4. Diverses interprétations. Il n’est pas possible d’énumérer ici toutes les solutions qui ont été proposées. En voici quelques-unes. Au début de l’article, nous avons mentionné saint Augustin qui y voyait l’idéal de la vie chrétien. Plus tard, à l’heure où fleurit la vie monastique, ce sermon se résume, pour une élite, à un ensemble de conseils de perfection. Les Réformateurs y perçoivent l’expression parfaite de la justice divine. Tolstoï, romancier russe et réformateur social croit y discerner les lois principales pour préparer un monde où le mal n’existerait plus : une solution utopique. Albert Schweizer juge le sermon trop radical et totalement irréalisable, l’attribuant à une éthique interne, pour les fidèles de la première heure attendant une parousie imminente. L’interprétation dispensationaliste y a vu, parfois, un ensemble de règles pour le peuple juif participant au royaume terrestre du Millénium. Plus simplement, beaucoup y ont vu l’exposé d’une pensée élevée, exprimant ce que l’homme devrait être et faire.
 
     En conclusion, nous dirons que ce sermon exprime la volonté divine qui ne saurait être atténuée en aucune manière, car Jésus nous transmet la parole éternelle de Dieu qui n’est ni dépassée, ni révisée, ni périmée. Ce message n’est pas donné comme un programme destiné à améliorer le monde, mais il s’adresse à ceux qui ont spirituellement quitté le monde, pour entrer déjà dans le royaume. Mais il est vrai que les chrétiens, en le pratiquant par la grâce de Dieu, sont sel de la terre et lumière du monde (#Mt 5:13-14).
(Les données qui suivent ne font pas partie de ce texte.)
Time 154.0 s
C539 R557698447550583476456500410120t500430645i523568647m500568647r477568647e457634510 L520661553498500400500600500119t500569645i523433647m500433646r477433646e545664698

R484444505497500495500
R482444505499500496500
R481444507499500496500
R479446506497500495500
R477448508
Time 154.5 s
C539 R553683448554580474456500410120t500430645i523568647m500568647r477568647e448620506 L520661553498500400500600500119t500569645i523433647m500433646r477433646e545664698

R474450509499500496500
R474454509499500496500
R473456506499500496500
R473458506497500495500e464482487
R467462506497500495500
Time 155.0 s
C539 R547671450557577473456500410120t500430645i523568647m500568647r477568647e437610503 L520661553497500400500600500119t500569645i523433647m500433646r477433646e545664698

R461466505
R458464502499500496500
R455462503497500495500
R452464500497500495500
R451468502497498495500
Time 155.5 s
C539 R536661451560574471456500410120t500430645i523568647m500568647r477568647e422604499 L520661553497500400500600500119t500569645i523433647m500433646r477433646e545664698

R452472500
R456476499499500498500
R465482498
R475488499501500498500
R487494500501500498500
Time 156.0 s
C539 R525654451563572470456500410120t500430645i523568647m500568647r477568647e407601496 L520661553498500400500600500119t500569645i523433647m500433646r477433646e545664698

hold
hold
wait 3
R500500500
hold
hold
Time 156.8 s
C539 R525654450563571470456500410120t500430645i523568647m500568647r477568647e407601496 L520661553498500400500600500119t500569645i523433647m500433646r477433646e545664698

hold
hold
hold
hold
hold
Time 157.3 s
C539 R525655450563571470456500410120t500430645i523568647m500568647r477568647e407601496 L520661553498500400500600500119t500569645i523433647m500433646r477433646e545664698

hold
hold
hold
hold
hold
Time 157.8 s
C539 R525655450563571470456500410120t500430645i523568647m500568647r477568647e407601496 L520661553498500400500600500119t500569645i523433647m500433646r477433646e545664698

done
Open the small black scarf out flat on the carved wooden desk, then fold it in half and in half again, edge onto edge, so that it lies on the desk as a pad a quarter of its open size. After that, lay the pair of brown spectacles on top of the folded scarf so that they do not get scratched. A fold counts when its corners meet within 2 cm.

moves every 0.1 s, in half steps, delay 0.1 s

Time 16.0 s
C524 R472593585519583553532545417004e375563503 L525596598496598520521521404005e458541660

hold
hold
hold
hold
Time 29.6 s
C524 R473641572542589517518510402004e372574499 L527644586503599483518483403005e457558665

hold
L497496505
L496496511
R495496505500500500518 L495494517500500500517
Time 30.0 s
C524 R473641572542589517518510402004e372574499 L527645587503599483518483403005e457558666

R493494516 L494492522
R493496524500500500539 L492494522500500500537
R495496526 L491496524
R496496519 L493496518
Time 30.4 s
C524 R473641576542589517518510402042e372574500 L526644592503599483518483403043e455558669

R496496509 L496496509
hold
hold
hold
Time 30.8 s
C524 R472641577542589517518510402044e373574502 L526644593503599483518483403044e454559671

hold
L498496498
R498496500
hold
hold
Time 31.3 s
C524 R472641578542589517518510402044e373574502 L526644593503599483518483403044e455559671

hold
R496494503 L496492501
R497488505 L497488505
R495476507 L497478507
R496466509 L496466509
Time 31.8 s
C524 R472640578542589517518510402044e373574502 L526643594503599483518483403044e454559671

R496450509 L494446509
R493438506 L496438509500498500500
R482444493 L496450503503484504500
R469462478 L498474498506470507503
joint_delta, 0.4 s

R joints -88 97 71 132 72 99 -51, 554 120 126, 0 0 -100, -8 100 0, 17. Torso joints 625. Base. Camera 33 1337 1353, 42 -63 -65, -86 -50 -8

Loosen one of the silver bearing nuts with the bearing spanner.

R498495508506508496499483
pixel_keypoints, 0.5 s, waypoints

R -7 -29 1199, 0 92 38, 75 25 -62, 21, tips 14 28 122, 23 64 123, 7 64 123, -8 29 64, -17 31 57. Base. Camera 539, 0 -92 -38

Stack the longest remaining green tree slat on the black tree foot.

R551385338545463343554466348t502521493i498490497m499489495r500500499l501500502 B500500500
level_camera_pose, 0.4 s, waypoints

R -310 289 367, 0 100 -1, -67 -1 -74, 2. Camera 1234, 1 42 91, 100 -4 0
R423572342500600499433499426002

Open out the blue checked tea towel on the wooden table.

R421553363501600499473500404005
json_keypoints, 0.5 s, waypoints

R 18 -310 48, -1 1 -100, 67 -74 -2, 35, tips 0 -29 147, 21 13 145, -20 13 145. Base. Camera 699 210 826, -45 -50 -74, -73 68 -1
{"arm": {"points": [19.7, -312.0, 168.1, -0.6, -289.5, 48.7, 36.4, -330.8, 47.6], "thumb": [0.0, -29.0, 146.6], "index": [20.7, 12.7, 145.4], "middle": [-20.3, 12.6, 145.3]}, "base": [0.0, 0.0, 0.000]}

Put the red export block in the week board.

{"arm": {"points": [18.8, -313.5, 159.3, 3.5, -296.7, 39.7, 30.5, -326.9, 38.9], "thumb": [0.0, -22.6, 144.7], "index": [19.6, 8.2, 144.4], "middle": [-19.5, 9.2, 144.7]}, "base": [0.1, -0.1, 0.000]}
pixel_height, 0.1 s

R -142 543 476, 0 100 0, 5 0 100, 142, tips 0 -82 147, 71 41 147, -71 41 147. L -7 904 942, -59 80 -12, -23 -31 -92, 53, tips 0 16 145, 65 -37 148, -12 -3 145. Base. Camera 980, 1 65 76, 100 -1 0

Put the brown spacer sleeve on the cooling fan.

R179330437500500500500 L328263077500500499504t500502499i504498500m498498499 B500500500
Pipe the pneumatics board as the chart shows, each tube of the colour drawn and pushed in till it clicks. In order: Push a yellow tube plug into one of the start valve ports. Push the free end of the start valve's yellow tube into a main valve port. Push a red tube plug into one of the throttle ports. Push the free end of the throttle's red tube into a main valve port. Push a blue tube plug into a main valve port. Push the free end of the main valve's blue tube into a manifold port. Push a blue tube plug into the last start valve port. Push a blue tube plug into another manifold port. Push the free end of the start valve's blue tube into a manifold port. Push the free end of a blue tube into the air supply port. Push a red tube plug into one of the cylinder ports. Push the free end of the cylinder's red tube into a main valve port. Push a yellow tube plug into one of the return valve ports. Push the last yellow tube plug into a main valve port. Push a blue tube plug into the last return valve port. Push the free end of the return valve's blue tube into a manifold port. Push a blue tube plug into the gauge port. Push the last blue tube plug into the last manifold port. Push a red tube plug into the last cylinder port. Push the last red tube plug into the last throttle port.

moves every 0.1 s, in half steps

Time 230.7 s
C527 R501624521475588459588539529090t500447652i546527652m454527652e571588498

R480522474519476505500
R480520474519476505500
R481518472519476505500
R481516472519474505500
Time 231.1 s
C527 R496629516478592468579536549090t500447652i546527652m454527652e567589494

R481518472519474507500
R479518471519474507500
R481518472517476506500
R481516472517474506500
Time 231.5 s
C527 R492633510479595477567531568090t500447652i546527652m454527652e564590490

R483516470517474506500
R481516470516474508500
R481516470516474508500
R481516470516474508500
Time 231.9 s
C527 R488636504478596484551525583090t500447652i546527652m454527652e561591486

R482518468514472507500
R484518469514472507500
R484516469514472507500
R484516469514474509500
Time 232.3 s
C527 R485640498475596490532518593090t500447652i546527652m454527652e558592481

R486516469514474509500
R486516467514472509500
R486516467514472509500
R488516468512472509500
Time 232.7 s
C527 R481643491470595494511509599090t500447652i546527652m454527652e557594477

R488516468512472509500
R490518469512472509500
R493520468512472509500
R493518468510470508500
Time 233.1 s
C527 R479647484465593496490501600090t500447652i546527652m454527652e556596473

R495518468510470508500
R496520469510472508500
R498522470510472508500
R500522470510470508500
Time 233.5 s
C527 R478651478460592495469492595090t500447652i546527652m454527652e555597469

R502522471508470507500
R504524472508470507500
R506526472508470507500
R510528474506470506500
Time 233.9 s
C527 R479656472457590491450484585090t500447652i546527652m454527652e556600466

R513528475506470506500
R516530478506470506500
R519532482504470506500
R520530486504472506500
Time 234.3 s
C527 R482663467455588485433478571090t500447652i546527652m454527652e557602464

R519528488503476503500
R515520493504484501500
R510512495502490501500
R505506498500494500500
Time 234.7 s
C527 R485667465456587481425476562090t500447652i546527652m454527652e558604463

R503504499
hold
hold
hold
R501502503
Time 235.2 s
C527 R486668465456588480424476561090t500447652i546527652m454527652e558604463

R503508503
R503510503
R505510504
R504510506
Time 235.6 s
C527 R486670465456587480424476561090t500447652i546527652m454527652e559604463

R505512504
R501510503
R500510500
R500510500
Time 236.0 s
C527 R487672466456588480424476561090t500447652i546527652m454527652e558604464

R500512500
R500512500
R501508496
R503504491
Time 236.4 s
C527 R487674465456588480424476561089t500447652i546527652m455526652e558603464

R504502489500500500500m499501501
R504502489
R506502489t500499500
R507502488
Ainsi sans le changer radicalement, ils sont déjà pour ce monde une bénédiction. Enfin, comprenons que l’enseignement du Seigneur n’est pas un idéal totalement irréalisable, mais il n’est pas non plus un programme que nous accomplissons déjà parfaitement. 
 
      De ce point de vue, le Sermon sur la montagne a aussi sa dimension eschatologique, ce que sous-entendent clairement les Béatitudes du début et la parabole des deux maisons à la fin. 
 
      Simple plan analytique 
 
      Manuel des citoyens du royaume (#Mt 5:1-7:2) 
 
1. Ils sont bénis et une bénédiction (#Mt 5:1-16)
2. Leurs rapports avec la Loi (#Mt 5:17-48)
3. Leurs pratiques religieuses (#Mt 6:1-18)
4. Leur attitude face aux richesses (#Mt 6:19-34)
5. Leurs rapports avec autrui (#Mt 7:1-12)
6. Leur salut personnel (#Mt 7:13-29)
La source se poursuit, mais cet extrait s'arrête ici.